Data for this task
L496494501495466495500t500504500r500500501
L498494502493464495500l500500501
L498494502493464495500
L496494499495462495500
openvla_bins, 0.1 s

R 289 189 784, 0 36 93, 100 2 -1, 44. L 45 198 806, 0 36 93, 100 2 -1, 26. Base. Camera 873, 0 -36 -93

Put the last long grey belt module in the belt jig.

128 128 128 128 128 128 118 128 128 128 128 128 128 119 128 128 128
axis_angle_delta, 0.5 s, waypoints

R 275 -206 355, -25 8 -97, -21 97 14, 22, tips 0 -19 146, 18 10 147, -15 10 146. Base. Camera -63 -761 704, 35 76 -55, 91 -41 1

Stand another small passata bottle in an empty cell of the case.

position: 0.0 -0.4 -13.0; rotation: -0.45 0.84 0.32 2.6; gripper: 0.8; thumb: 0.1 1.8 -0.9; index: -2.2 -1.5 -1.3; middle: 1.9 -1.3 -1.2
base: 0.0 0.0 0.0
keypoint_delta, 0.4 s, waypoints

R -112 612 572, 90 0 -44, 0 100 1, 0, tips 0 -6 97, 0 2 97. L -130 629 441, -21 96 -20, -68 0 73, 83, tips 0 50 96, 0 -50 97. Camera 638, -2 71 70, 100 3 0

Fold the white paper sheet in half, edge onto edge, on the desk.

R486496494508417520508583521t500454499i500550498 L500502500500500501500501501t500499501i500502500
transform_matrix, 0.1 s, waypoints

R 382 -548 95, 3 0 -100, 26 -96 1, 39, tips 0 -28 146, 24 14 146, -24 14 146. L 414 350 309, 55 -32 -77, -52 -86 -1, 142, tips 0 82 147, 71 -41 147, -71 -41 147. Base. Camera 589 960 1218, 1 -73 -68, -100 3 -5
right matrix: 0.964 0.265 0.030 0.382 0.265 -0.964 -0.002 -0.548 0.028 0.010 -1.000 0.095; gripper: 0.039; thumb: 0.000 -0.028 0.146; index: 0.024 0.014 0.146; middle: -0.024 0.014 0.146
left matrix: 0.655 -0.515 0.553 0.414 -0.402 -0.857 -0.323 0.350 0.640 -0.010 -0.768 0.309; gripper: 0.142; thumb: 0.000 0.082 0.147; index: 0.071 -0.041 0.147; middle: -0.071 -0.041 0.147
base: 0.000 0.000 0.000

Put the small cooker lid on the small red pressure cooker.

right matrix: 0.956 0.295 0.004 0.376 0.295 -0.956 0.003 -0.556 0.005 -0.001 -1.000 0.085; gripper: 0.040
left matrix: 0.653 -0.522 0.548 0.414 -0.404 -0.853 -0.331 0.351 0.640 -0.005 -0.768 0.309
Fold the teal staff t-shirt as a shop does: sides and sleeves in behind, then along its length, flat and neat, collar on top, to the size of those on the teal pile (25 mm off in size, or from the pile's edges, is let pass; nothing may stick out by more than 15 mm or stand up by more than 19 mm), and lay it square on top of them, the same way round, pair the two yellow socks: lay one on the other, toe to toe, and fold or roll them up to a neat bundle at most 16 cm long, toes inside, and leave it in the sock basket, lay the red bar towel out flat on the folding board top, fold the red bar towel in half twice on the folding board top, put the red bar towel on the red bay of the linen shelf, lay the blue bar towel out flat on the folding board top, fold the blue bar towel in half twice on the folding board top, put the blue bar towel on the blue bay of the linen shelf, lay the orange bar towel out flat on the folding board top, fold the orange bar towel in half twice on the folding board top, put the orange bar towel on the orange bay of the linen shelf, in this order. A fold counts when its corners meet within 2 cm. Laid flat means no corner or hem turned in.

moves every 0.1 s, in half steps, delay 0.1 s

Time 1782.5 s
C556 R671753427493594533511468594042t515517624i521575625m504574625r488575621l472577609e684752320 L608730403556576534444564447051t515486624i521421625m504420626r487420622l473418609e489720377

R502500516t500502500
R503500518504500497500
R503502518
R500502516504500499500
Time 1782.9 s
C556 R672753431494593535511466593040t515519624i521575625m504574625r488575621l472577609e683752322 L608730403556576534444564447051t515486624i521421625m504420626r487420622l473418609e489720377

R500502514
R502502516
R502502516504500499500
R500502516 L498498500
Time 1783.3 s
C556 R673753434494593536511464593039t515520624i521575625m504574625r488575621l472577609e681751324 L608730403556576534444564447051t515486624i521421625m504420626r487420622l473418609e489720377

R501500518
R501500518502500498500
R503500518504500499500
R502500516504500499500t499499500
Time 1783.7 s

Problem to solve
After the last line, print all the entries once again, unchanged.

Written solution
L496494501495466495500t500504500r500500501
L498494502493464495500l500500501
L498494502493464495500
L496494499495462495500
openvla_bins, 0.1 s

R 289 189 784, 0 36 93, 100 2 -1, 44. L 45 198 806, 0 36 93, 100 2 -1, 26. Base. Camera 873, 0 -36 -93

Put the last long grey belt module in the belt jig.

128 128 128 128 128 128 118 128 128 128 128 128 128 119 128 128 128
axis_angle_delta, 0.5 s, waypoints

R 275 -206 355, -25 8 -97, -21 97 14, 22, tips 0 -19 146, 18 10 147, -15 10 146. Base. Camera -63 -761 704, 35 76 -55, 91 -41 1

Stand another small passata bottle in an empty cell of the case.

position: 0.0 -0.4 -13.0; rotation: -0.45 0.84 0.32 2.6; gripper: 0.8; thumb: 0.1 1.8 -0.9; index: -2.2 -1.5 -1.3; middle: 1.9 -1.3 -1.2
base: 0.0 0.0 0.0
keypoint_delta, 0.4 s, waypoints

R -112 612 572, 90 0 -44, 0 100 1, 0, tips 0 -6 97, 0 2 97. L -130 629 441, -21 96 -20, -68 0 73, 83, tips 0 50 96, 0 -50 97. Camera 638, -2 71 70, 100 3 0

Fold the white paper sheet in half, edge onto edge, on the desk.

R486496494508417520508583521t500454499i500550498 L500502500500500501500501501t500499501i500502500
transform_matrix, 0.1 s, waypoints

R 382 -548 95, 3 0 -100, 26 -96 1, 39, tips 0 -28 146, 24 14 146, -24 14 146. L 414 350 309, 55 -32 -77, -52 -86 -1, 142, tips 0 82 147, 71 -41 147, -71 -41 147. Base. Camera 589 960 1218, 1 -73 -68, -100 3 -5
right matrix: 0.964 0.265 0.030 0.382 0.265 -0.964 -0.002 -0.548 0.028 0.010 -1.000 0.095; gripper: 0.039; thumb: 0.000 -0.028 0.146; index: 0.024 0.014 0.146; middle: -0.024 0.014 0.146
left matrix: 0.655 -0.515 0.553 0.414 -0.402 -0.857 -0.323 0.350 0.640 -0.010 -0.768 0.309; gripper: 0.142; thumb: 0.000 0.082 0.147; index: 0.071 -0.041 0.147; middle: -0.071 -0.041 0.147
base: 0.000 0.000 0.000

Put the small cooker lid on the small red pressure cooker.

right matrix: 0.956 0.295 0.004 0.376 0.295 -0.956 0.003 -0.556 0.005 -0.001 -1.000 0.085; gripper: 0.040
left matrix: 0.653 -0.522 0.548 0.414 -0.404 -0.853 -0.331 0.351 0.640 -0.005 -0.768 0.309
Fold the teal staff t-shirt as a shop does: sides and sleeves in behind, then along its length, flat and neat, collar on top, to the size of those on the teal pile (25 mm off in size, or from the pile's edges, is let pass; nothing may stick out by more than 15 mm or stand up by more than 19 mm), and lay it square on top of them, the same way round, pair the two yellow socks: lay one on the other, toe to toe, and fold or roll them up to a neat bundle at most 16 cm long, toes inside, and leave it in the sock basket, lay the red bar towel out flat on the folding board top, fold the red bar towel in half twice on the folding board top, put the red bar towel on the red bay of the linen shelf, lay the blue bar towel out flat on the folding board top, fold the blue bar towel in half twice on the folding board top, put the blue bar towel on the blue bay of the linen shelf, lay the orange bar towel out flat on the folding board top, fold the orange bar towel in half twice on the folding board top, put the orange bar towel on the orange bay of the linen shelf, in this order. A fold counts when its corners meet within 2 cm. Laid flat means no corner or hem turned in.

moves every 0.1 s, in half steps, delay 0.1 s

Time 1782.5 s
C556 R671753427493594533511468594042t515517624i521575625m504574625r488575621l472577609e684752320 L608730403556576534444564447051t515486624i521421625m504420626r487420622l473418609e489720377

R502500516t500502500
R503500518504500497500
R503502518
R500502516504500499500
Time 1782.9 s
C556 R672753431494593535511466593040t515519624i521575625m504574625r488575621l472577609e683752322 L608730403556576534444564447051t515486624i521421625m504420626r487420622l473418609e489720377

R500502514
R502502516
R502502516504500499500
R500502516 L498498500
Time 1783.3 s
C556 R673753434494593536511464593039t515520624i521575625m504574625r488575621l472577609e681751324 L608730403556576534444564447051t515486624i521421625m504420626r487420622l473418609e489720377

R501500518
R501500518502500498500
R503500518504500499500
R502500516504500499500t499499500
Time 1783.7 s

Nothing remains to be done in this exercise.